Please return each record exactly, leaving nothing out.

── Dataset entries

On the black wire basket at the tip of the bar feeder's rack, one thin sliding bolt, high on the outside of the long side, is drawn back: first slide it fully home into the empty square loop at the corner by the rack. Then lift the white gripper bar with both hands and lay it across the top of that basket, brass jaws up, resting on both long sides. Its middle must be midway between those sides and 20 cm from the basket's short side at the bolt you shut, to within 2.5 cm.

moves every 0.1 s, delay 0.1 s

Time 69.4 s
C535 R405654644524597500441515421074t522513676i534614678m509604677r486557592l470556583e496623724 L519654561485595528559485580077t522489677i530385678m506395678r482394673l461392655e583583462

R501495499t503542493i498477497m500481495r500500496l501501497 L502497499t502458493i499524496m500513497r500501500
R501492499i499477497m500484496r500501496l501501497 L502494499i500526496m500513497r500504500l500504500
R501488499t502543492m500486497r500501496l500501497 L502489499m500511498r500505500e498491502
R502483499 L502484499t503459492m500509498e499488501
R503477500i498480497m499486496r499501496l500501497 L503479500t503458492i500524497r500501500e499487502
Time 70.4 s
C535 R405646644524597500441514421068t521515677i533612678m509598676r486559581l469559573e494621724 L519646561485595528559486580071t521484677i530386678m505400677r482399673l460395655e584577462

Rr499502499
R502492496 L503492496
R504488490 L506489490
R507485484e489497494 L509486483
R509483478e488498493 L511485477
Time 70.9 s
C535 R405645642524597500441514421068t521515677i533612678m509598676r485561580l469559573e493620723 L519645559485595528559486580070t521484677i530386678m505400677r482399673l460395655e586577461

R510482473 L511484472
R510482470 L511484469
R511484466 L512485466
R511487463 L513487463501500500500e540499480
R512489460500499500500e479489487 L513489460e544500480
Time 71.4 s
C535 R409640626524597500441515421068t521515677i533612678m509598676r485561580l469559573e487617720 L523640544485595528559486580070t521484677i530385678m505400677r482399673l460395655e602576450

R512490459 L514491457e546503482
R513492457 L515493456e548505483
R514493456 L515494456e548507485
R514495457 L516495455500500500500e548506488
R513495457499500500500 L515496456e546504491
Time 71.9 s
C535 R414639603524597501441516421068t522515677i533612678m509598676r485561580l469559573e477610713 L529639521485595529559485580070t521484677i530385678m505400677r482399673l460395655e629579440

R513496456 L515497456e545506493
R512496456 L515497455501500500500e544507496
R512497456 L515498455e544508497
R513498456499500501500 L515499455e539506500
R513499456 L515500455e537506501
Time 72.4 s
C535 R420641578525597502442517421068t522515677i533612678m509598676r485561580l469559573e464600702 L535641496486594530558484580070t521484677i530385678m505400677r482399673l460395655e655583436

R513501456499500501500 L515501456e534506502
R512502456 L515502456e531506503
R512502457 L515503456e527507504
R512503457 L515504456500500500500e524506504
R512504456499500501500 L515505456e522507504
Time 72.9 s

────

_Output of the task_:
On the black wire basket at the tip of the bar feeder's rack, one thin sliding bolt, high on the outside of the long side, is drawn back: first slide it fully home into the empty square loop at the corner by the rack. Then lift the white gripper bar with both hands and lay it across the top of that basket, brass jaws up, resting on both long sides. Its middle must be midway between those sides and 20 cm from the basket's short side at the bolt you shut, to within 2.5 cm.

moves every 0.1 s, delay 0.1 s

Time 69.4 s
C535 R405654644524597500441515421074t522513676i534614678m509604677r486557592l470556583e496623724 L519654561485595528559485580077t522489677i530385678m506395678r482394673l461392655e583583462

R501495499t503542493i498477497m500481495r500500496l501501497 L502497499t502458493i499524496m500513497r500501500
R501492499i499477497m500484496r500501496l501501497 L502494499i500526496m500513497r500504500l500504500
R501488499t502543492m500486497r500501496l500501497 L502489499m500511498r500505500e498491502
R502483499 L502484499t503459492m500509498e499488501
R503477500i498480497m499486496r499501496l500501497 L503479500t503458492i500524497r500501500e499487502
Time 70.4 s
C535 R405646644524597500441514421068t521515677i533612678m509598676r486559581l469559573e494621724 L519646561485595528559486580071t521484677i530386678m505400677r482399673l460395655e584577462

Rr499502499
R502492496 L503492496
R504488490 L506489490
R507485484e489497494 L509486483
R509483478e488498493 L511485477
Time 70.9 s
C535 R405645642524597500441514421068t521515677i533612678m509598676r485561580l469559573e493620723 L519645559485595528559486580070t521484677i530386678m505400677r482399673l460395655e586577461

R510482473 L511484472
R510482470 L511484469
R511484466 L512485466
R511487463 L513487463501500500500e540499480
R512489460500499500500e479489487 L513489460e544500480
Time 71.4 s
C535 R409640626524597500441515421068t521515677i533612678m509598676r485561580l469559573e487617720 L523640544485595528559486580070t521484677i530385678m505400677r482399673l460395655e602576450

R512490459 L514491457e546503482
R513492457 L515493456e548505483
R514493456 L515494456e548507485
R514495457 L516495455500500500500e548506488
R513495457499500500500 L515496456e546504491
Time 71.9 s
C535 R414639603524597501441516421068t522515677i533612678m509598676r485561580l469559573e477610713 L529639521485595529559485580070t521484677i530385678m505400677r482399673l460395655e629579440

R513496456 L515497456e545506493
R512496456 L515497455501500500500e544507496
R512497456 L515498455e544508497
R513498456499500501500 L515499455e539506500
R513499456 L515500455e537506501
Time 72.4 s
C535 R420641578525597502442517421068t522515677i533612678m509598676r485561580l469559573e464600702 L535641496486594530558484580070t521484677i530385678m505400677r482399673l460395655e655583436

R513501456499500501500 L515501456e534506502
R512502456 L515502456e531506503
R512502457 L515503456e527507504
R512503457 L515504456500500500500e524506504
R512504456499500501500 L515505456e522507504
Time 72.9 s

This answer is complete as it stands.